There are shots in Samsara (’12) of places you can’t believe exist on Earth, like the stone temples in the jungles of Myanmar that look like a CGI landscape from an ancient, otherworldly fairy tale. Other images, like the shots of the Kaaba in Mecca, you can believe, but to see millions of white-robed worshippers encircling and praying in detailed 70mm is enough to cripple one’s brain. It’s ominous and beautiful. Which is not a bad description of the entire movie.
Samsara is cinematographer/director Ron Fricke’s follow-up to his very similar Baraka (’92). Both movies are stuffed full of beautiful imagery, and for that alone they’re worth seeing, preferably on a big screen. All told, I think Samsara is an improvement on Baraka, which despite its beauty I always found terribly dull. Samsara moves along more easily and naturally.
The word samsara refers to birth, death, and rebirth. Sort of the circle of life, let’s say. But without the singing lions. It’s about impermanence, as signified in the movie with the rather too obvious scene of monks creating a sand mandala. Which is shot in stunning, colorful close-ups, to the point where you can see individual grains of sand piling up to form images. It’s just that it comes at the beginning, meaning the end of the movie is guaranteed to show them wiping the sand away, because that’s like life, man, it comes and it goes. Maybe they should have filmed at Burning Man and ended the movie with the big neon guy going down in flames.

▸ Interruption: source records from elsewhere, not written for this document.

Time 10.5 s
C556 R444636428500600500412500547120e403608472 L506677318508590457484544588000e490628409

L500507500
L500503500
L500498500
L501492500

So like Baraka, which features such moments as a giant Brazilian tree being toppled by loggers followed by a cut to the stern face of an Indian, Samsara isn’t subtle. Particulary unsubtle are the sequences showing vast chicken and pig rendering factories, which are beyond ghastly. I suppose that’s one way to feature the death angle of the movie.
Samsara is also big on masks, and people making masks of their faces. The opening shot of the film shows three Balinese (?) dancers whose smiling faces are like frozen doll masks. Then there’s the performance art sequence, where a man at a desk smears clay on his face, paints in eyes and a mouth, tears away the clay, builds another more insane face, tears that away, and over and over again, ever more violently. That was neat.

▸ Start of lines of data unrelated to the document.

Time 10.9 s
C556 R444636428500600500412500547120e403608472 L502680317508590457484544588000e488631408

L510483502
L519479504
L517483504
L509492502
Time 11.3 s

Like Baraka, the weakest aspect of Samsara is the music, this kind of wallpaper-like new-agey background that adds nothing. Fricke edited the movie silently and gave the finished sequences to the composers Michael Sterns and Lisa Gerrard, to which they composed songs. Which eliminates cutting the movie to fit the music, not at all a bad idea, but in this case the music and movie don’t fit together especially well. Not that it’s jarring or at odds with the images. If anything it’s that the music is too smooth and unobtrusive. It’s background.
Part of what I find disappointing about Fricke’s work in Baraka and Samsara is how poorly the two movies compare to Godfrey Reggio’s Qatsi trilogy, Koyaanisqatsi (’82), Powaqqatsi (’88) and Naqoyqatsi (’02). Fricke shot the first and best of these, Koyaanisqatsi, and went on to recreate many of its iconic images for Baraka. In Samsara he even revisits a number of locations used in Koyaanisqatsi. The difference is that Koyaanisqatsi tells a story in as articulate a way as any normal, narrative feature. Watching Koyaanisqatsi you’re left with the impression that to switch around any of the shots would be to destroy the movie, just like you couldn’t rearrange scenes in, say, The Godfather and still maintain a coherent narrative.

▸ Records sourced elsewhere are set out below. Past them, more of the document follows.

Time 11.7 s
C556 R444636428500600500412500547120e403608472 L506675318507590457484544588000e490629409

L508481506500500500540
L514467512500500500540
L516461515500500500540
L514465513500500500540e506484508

With Baraka and Samsara, this feeling isn’t there at all. Yes, the movies have certain sequences that go together, certain ideas that are explored by a series of edits, but on the whole, with both movies I’m left with a feeling that one could rearrange the images at will and not affect the story in any way. Because there is no story. There is a theme, and that theme is explored. Which is fine, having no story. It’s purposeful. The movie is meant to leave an impression. One is pulled along in Samsara by the endless series of jaw-dropping shots. One is not pulled along by how each shot leads into the next. So the hope is that as long as each shot is in itself compelling, you won’t grow bored.
Koyaanisqatsi also features the brilliant music of Philip Glass. He composed the music while the movie was being edited. So the editors fed off the music Glass was creating while Glass fed off the work of the editors. The resulting effect creates a blend of music and image so complete that one is in danger of confusing one for the other. The music is the image and the image is the music. They are intertwined completely.
But my giant Koyaanisqatsi post is for another time. Meanwhile, Samsara, despite not ultimately adding up to much beyond its constituent parts, is absolutely worth seeing for those constituent parts, especially if you get a chance to see it in a theater. Images like these, shot in glorious 70mm, are not to be found anywhere else. If you’re a bigger fan of Baraka than I am, you will no doubt like it that much more.